On Fri, 12 Sep 2008 14:41:28 +0200, Stefan Schmidt said:

> Our postmasters switched the recursive named's on their smtp receivers
> from 9.4.1 to 9.5.0p1 lately and i noticed a 5 fold increase of queries
> against two of our authoritative servers. It turned out that it was the
> mailservers named's querying for the zone they reside in - repetatively -
> meaning the cache apparently was either not used at all for that zone or
> it was not LRU anymore.
> Raising the max cache size from 30 to 100mb and restarting the process
> seems to have helped.

> My question is: Are there high watermark situations where the cache in
> 9.5 does not do LRU anymore or is it more likely that this was just a
> 'glitch' in the cache (on 16 independant machines btw.)?

This sounds a lot like something that I've been seeing with the new
caching system in 9.5. I think it works like this. There is a high
water mark and a low water mark. When the high water mark is crossed,
the cache agressively deletes RRsets from the end of the hash buckets
used for LRU expiry.
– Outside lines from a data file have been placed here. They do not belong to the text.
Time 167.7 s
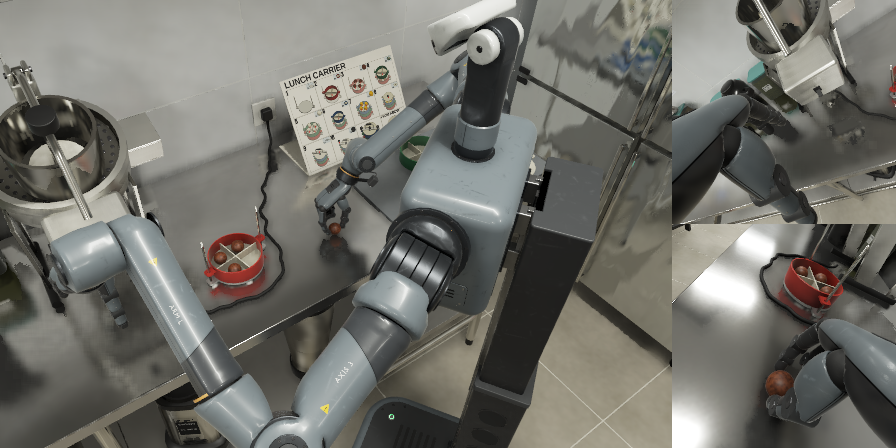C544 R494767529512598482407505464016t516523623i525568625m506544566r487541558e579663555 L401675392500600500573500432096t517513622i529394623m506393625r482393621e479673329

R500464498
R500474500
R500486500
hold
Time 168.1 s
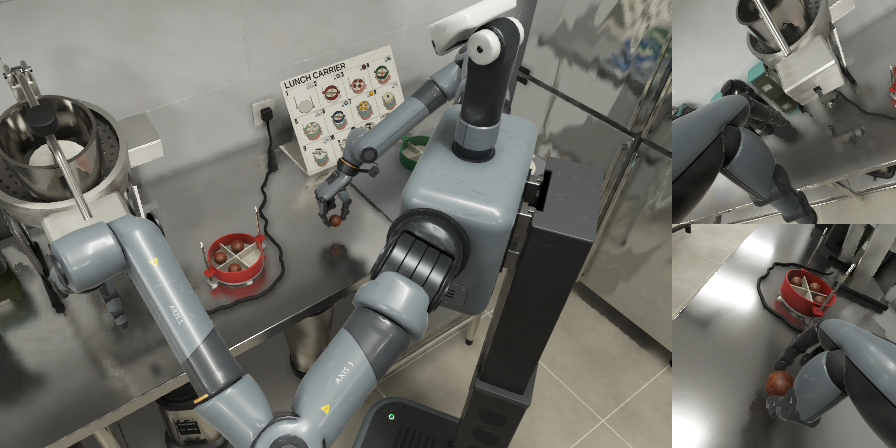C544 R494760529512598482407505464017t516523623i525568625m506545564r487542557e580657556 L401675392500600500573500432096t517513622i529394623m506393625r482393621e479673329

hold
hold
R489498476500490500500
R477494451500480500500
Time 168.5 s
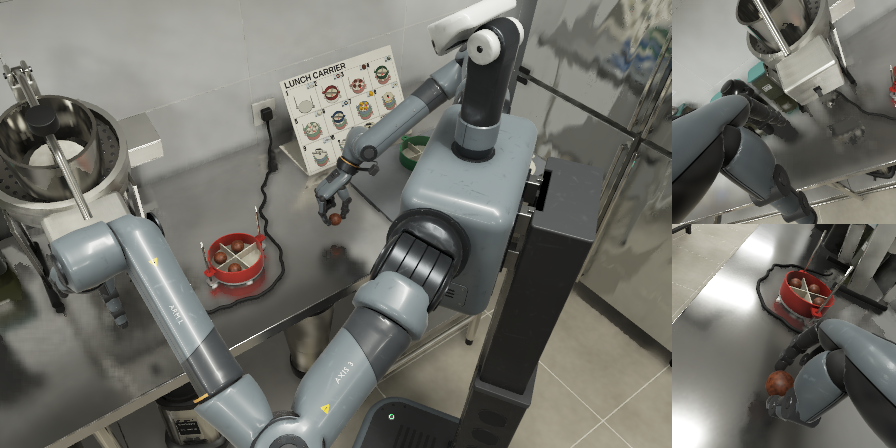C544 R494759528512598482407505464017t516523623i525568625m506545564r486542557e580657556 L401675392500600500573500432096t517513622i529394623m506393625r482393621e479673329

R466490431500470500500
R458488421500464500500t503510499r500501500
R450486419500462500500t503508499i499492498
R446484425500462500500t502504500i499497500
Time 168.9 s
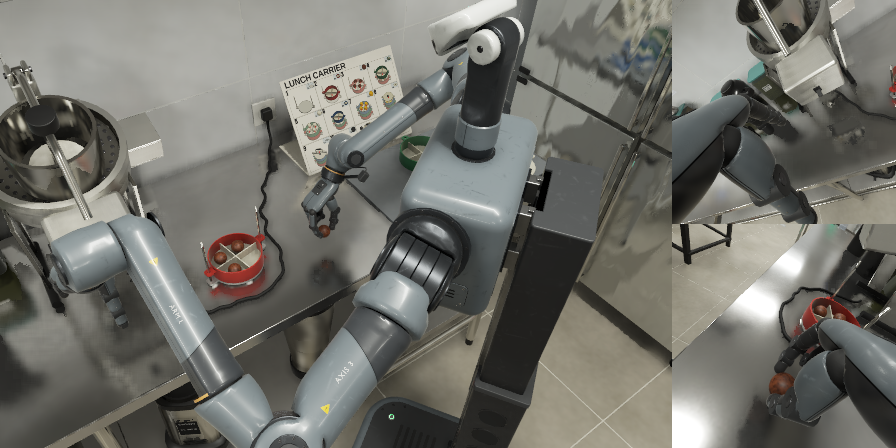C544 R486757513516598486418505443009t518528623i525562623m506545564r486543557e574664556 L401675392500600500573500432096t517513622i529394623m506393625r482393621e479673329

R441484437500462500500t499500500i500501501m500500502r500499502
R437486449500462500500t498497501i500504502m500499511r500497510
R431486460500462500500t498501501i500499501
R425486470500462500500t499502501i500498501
It does this whenever a new RRset is placed into
the cache. The RRset to be expunged is chosen from the same hash
bucket into which the new RRset is installed. Hashing is done on the
name only. Once the cache size drops below the low water mark, normal
LRU purging is resumed.

I have observed that during this "overmem" phase, some hash buckets
become almost empty and can enter a state in which different RRsets
for the same name are added and deleted in quick succession. For
example, if a name server for a zone has A and AAAA RRsets, then they
will keep replacing each other during glue-fetching for this zone. As
a result, you will see these records getting deleted and re-fetched a
lot depending on other queries for names in that zone. I have even
seen intermittent SERVFAIL conditions while this was going on.

There is a ticket open for this problem (17628) but it has been
stalled by the anti-cache poisoning activities. Jinmei has
acknowledged that this is a problem and should be fixed, though. I
wrote a crude patch (no purging is performed if the owner name of the
to-be-deleted RRset is the same as that of the new RRset) which has
been working fine for a couple of weeks.